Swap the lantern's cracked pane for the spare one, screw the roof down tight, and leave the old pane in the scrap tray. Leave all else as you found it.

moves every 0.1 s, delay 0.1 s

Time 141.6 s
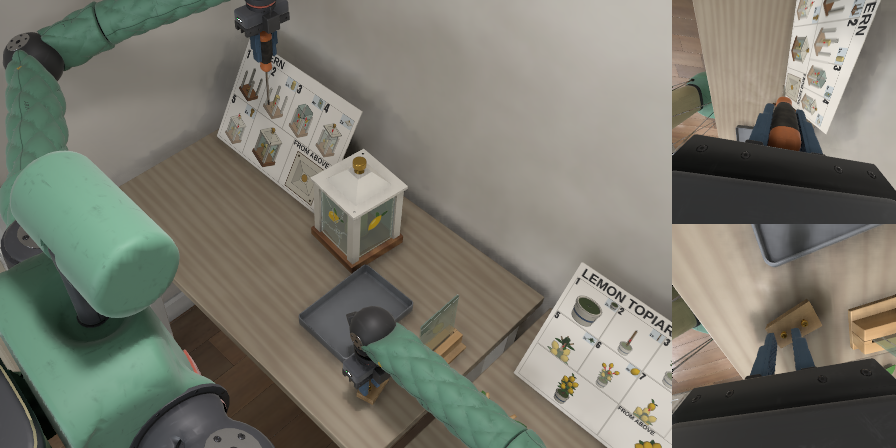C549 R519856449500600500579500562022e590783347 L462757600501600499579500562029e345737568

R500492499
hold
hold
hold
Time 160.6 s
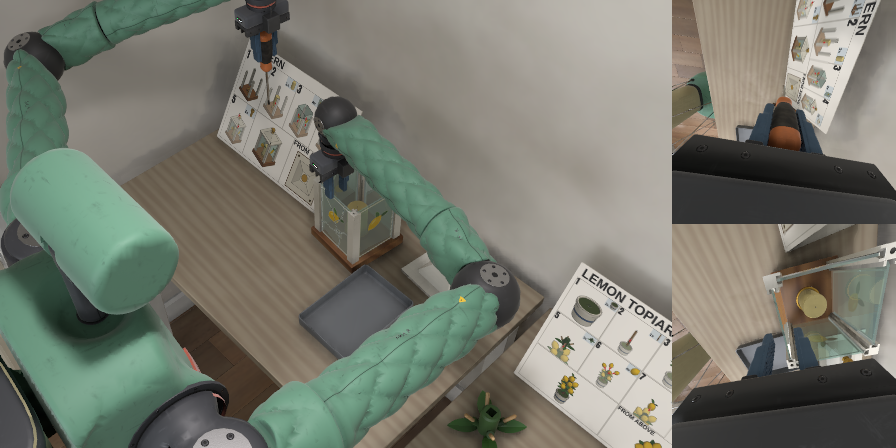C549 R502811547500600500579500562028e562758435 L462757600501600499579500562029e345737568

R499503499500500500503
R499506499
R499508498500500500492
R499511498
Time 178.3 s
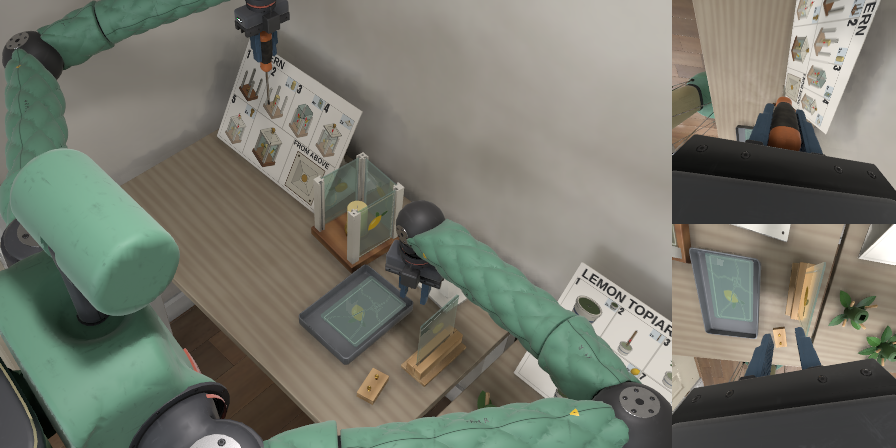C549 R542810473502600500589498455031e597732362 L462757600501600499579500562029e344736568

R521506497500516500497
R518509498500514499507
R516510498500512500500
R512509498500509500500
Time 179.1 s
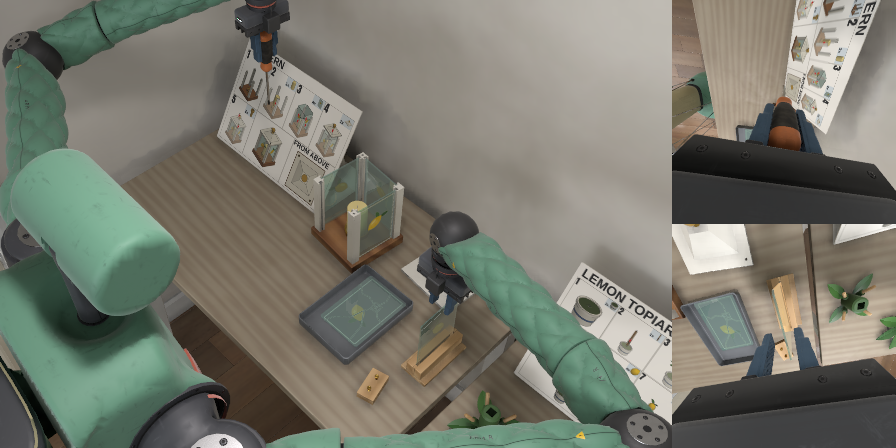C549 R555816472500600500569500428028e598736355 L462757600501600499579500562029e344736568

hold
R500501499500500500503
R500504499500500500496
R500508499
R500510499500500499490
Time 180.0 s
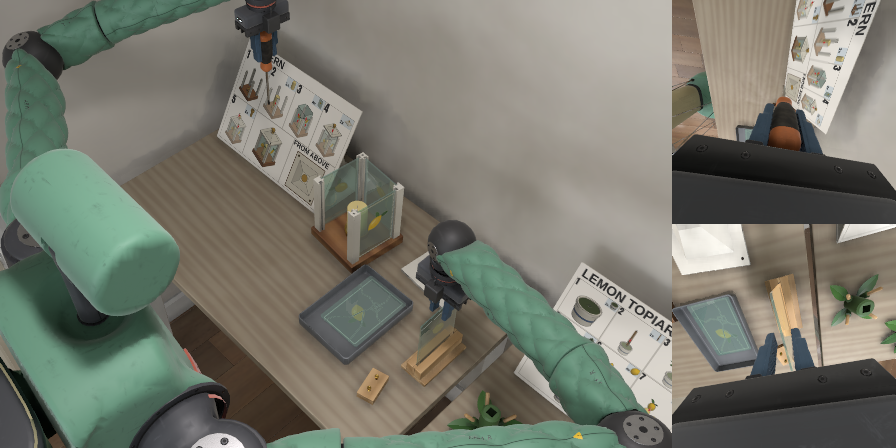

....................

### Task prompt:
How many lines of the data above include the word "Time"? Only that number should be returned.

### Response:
5